We developed Vagal Toning Breathwork® (VTB) as a practice that can incorporate a multitude of specific breathwork benefits into a single application in a short amount of time, typically only 10-20 minute a day. This is what we offer all our students as a daily practice to reverse engineer the damage stress has caused on our lives, and to bring ourselves back into optimal health and well-being at the energetic/cellular level. You can learn more about it and find a free version on our homepage by subscribing to our free minicourse. Or if you want the full experience of the benefits of breathwork, you can join our online course Transcendnetal Breathwork here.

Benefits we can receive from Vagal Toning Breathwork that directly relate to COVID-19:

  • Management over stress and anxiety and bringing our ANS into balance
  • Increased Nitric Oxide levels, thereby potentially inhibiting the reproduction cycles of SARS-Coronavirus
  • Better breathing, which opens up our nasal passageway and reduces the harmful effects of mouth breathing and apnea
  • Improved respiratory function and lung strength
  • Increased BOLT score which increases VO2 max 

Suggestions to prevent the spread and strengthen your resilience to Coronavirus:

  • Breathe through your nose only, especially in public places.

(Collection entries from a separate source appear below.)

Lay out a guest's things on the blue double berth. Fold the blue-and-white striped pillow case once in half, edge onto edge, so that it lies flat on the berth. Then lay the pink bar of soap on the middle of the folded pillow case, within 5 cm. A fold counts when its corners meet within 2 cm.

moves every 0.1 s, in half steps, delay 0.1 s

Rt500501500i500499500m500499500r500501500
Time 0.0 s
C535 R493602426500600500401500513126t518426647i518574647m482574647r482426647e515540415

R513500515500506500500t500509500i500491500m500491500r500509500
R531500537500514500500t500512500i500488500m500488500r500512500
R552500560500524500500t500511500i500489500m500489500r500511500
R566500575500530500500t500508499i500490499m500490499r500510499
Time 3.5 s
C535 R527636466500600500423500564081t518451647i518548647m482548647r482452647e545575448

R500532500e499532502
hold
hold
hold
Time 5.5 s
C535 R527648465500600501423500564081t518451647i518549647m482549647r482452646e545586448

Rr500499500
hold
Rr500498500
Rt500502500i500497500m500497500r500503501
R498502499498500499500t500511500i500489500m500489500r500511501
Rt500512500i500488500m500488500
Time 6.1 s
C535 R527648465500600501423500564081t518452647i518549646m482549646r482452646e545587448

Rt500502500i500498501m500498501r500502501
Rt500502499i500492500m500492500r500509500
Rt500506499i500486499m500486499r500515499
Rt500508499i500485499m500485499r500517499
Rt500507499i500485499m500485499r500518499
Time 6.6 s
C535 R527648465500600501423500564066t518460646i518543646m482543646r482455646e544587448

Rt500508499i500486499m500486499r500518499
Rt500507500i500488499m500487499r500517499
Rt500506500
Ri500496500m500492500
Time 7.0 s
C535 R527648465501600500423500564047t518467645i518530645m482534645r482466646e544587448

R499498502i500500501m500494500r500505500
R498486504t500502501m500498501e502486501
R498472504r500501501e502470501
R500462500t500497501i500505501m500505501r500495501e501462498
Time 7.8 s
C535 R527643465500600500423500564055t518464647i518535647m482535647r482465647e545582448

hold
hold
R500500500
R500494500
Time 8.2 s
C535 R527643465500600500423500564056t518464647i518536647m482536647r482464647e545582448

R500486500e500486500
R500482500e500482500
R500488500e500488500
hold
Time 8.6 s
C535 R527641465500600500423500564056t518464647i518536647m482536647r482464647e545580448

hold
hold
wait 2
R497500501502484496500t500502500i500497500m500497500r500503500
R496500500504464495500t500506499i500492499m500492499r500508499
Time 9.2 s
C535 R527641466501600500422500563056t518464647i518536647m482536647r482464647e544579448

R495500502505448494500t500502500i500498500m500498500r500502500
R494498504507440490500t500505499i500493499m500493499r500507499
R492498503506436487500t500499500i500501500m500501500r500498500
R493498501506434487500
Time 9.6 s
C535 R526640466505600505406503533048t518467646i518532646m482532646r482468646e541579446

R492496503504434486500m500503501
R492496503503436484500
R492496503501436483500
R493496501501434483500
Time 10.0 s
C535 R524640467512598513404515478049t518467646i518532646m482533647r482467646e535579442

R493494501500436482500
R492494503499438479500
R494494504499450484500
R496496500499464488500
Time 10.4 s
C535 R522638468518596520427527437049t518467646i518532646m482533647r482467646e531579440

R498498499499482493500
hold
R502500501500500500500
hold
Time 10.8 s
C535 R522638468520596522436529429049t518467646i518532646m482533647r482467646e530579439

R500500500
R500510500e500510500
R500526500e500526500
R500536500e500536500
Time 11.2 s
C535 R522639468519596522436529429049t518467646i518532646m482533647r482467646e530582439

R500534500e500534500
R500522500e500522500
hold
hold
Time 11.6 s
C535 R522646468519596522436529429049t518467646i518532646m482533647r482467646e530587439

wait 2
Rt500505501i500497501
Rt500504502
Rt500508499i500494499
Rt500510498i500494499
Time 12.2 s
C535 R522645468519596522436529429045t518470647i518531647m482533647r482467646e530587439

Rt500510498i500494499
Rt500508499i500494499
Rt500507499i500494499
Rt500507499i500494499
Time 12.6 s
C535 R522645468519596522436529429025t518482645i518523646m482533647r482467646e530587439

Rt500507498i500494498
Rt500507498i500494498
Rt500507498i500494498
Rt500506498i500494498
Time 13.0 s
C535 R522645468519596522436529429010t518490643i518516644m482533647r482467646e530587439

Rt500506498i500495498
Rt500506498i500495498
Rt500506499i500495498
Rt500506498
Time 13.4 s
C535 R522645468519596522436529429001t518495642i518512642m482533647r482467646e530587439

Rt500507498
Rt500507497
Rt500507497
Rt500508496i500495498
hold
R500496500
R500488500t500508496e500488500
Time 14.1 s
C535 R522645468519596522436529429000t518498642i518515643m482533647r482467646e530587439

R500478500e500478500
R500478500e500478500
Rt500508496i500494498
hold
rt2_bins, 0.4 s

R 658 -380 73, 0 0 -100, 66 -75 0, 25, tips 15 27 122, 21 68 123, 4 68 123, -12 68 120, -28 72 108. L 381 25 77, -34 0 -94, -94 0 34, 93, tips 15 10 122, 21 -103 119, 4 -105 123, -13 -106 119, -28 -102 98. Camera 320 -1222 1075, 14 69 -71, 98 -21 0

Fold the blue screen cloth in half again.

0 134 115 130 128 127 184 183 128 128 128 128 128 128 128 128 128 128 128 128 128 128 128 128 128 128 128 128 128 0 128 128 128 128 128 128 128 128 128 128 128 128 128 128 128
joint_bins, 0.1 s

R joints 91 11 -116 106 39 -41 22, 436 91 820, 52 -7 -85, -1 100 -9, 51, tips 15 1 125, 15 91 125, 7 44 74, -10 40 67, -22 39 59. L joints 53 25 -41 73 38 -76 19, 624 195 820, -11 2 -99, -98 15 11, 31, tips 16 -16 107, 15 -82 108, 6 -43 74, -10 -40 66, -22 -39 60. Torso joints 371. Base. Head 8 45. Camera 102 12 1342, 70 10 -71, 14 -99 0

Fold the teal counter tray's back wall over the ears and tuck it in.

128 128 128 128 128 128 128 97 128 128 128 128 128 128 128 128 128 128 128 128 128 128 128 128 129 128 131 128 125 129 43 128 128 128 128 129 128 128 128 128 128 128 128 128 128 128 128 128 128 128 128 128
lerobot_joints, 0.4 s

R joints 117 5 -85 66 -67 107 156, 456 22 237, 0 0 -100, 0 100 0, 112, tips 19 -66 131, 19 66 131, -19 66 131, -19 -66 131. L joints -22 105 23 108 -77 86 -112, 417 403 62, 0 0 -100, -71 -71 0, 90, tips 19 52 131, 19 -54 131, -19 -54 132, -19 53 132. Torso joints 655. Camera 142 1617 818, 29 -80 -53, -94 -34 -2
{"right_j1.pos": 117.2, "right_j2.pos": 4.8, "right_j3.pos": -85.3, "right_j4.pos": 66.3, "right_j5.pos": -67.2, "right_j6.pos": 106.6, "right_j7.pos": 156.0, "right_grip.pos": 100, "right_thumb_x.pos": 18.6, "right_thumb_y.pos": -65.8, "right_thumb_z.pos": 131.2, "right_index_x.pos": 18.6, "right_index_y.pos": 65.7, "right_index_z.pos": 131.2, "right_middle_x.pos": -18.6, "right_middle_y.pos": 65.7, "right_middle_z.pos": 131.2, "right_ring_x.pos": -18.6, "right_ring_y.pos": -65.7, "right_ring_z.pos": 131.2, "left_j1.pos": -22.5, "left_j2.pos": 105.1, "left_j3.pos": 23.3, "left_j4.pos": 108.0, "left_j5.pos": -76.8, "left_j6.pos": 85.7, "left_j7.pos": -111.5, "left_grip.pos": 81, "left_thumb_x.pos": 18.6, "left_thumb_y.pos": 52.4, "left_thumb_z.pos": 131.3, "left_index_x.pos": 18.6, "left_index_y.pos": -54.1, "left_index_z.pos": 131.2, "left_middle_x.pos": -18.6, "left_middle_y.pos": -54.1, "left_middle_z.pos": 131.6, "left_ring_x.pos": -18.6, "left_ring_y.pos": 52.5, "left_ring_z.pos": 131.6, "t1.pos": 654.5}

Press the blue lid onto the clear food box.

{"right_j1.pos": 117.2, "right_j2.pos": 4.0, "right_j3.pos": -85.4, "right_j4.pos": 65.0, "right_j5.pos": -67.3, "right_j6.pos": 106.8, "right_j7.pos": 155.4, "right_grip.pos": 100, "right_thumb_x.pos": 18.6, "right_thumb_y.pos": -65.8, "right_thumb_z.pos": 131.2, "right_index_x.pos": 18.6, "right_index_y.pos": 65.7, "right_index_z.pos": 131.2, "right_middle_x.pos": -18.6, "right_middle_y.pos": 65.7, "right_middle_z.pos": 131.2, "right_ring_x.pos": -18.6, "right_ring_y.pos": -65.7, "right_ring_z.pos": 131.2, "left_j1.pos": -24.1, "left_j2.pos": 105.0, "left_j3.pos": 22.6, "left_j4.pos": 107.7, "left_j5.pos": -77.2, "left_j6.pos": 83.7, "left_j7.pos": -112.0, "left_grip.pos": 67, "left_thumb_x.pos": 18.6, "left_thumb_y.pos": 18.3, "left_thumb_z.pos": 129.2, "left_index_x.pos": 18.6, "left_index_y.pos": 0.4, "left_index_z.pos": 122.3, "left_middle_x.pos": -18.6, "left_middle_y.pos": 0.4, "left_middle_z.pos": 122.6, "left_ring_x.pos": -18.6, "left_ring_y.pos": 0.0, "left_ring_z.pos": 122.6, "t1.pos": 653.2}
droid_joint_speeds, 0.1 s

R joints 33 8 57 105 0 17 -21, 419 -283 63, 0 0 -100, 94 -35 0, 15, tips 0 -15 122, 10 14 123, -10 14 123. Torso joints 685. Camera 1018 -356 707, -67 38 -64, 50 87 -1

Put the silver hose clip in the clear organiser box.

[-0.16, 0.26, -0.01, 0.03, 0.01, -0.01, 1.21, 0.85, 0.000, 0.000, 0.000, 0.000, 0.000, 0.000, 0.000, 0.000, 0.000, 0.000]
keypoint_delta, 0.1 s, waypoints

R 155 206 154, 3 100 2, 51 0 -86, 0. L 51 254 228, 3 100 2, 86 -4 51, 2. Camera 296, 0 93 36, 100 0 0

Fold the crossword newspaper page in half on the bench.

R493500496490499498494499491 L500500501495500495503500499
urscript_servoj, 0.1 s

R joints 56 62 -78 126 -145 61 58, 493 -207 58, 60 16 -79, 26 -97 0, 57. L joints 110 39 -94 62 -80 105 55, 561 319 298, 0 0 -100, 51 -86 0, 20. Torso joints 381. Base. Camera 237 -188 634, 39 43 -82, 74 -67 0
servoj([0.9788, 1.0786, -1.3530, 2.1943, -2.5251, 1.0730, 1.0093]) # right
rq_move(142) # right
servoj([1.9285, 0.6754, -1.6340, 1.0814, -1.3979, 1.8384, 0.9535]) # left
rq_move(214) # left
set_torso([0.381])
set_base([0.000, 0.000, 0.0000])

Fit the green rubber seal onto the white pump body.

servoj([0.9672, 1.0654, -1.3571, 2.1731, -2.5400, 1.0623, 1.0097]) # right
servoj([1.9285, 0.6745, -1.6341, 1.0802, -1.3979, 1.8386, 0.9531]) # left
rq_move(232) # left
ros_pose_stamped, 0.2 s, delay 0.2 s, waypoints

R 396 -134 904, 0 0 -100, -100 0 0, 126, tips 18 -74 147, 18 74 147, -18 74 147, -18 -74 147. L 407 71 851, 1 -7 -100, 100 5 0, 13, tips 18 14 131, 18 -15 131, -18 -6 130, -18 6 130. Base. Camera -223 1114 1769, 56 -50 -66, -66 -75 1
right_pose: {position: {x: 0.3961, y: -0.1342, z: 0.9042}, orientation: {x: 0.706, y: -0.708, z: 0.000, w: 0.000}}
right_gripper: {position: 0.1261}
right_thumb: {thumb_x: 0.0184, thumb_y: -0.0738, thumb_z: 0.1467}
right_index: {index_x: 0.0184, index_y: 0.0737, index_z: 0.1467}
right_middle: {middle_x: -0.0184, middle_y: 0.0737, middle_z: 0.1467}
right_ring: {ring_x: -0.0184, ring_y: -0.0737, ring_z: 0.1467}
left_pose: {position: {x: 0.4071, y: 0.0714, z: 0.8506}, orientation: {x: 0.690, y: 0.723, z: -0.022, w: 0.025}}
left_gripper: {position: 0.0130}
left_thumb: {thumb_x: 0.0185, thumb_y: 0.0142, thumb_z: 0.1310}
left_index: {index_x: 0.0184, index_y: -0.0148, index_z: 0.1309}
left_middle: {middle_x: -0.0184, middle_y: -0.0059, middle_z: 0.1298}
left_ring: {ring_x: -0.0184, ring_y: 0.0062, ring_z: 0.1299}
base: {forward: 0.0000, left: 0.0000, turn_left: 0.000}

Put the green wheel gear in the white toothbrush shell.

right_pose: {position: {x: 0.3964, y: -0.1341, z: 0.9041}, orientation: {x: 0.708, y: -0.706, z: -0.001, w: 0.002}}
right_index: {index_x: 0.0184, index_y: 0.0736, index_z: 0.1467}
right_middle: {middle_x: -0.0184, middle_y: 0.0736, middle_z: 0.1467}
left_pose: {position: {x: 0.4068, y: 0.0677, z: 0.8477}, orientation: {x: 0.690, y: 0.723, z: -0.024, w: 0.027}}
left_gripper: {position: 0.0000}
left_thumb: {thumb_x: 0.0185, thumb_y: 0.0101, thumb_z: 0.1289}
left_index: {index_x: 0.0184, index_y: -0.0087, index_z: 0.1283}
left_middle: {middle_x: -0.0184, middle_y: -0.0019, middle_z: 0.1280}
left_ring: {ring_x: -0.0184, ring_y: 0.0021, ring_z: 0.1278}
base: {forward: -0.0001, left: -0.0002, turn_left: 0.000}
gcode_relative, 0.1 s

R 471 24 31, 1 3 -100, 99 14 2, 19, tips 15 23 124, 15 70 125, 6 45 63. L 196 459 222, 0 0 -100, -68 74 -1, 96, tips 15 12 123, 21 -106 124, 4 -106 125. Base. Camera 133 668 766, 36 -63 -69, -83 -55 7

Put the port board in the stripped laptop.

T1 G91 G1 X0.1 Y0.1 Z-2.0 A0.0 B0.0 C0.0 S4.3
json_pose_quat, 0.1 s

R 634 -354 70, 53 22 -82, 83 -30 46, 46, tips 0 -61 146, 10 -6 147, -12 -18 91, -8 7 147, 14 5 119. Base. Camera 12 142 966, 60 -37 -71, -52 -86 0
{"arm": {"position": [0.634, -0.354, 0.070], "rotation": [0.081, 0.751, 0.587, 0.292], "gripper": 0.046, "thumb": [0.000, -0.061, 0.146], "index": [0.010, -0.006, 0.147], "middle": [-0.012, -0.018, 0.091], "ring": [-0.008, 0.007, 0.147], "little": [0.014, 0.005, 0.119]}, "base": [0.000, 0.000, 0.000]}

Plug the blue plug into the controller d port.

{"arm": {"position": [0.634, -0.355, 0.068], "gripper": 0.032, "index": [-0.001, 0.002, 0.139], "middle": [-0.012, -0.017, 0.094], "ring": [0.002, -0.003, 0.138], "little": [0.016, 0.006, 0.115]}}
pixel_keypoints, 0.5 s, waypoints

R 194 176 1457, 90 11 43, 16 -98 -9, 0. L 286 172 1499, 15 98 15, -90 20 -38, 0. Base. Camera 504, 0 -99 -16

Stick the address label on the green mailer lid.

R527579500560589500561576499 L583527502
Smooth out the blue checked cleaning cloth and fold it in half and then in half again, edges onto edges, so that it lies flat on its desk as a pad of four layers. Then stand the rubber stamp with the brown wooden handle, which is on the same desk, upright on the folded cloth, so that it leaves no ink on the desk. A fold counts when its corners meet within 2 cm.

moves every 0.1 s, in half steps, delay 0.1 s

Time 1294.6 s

Try not to talk in crowded areas like the grocery store.
  • Tape your mouth at night. Yes, this is a common practice.
  • Do breathing exercises for 
    • Reducing stress, 
    • Strengthening the immune system & 
    • Strengthening the respiratory system
    • Building NO.
  • Do cold therapy (we will talk about this more in part 2.)

Brian Assam is a certified breathwork facilitator, kundalini and vinyasa yoga instructor. Along with his partner Alecia Heimes, we run Breathe and Believe and mentor people to well-being, peak performance and optimal health through breathwork and mindfulness. We have hosted hundreds of events to thousands of people on the transformational, healing and empowering powers of breathwork and the mind-body-energy connection. We are not doctors nor medical professionals. These statements have not been approved by the FDA, and in no way should be seen as a cure or overall prevention from viruses such as SARS, Coronavirus, other viruses or chronic disease.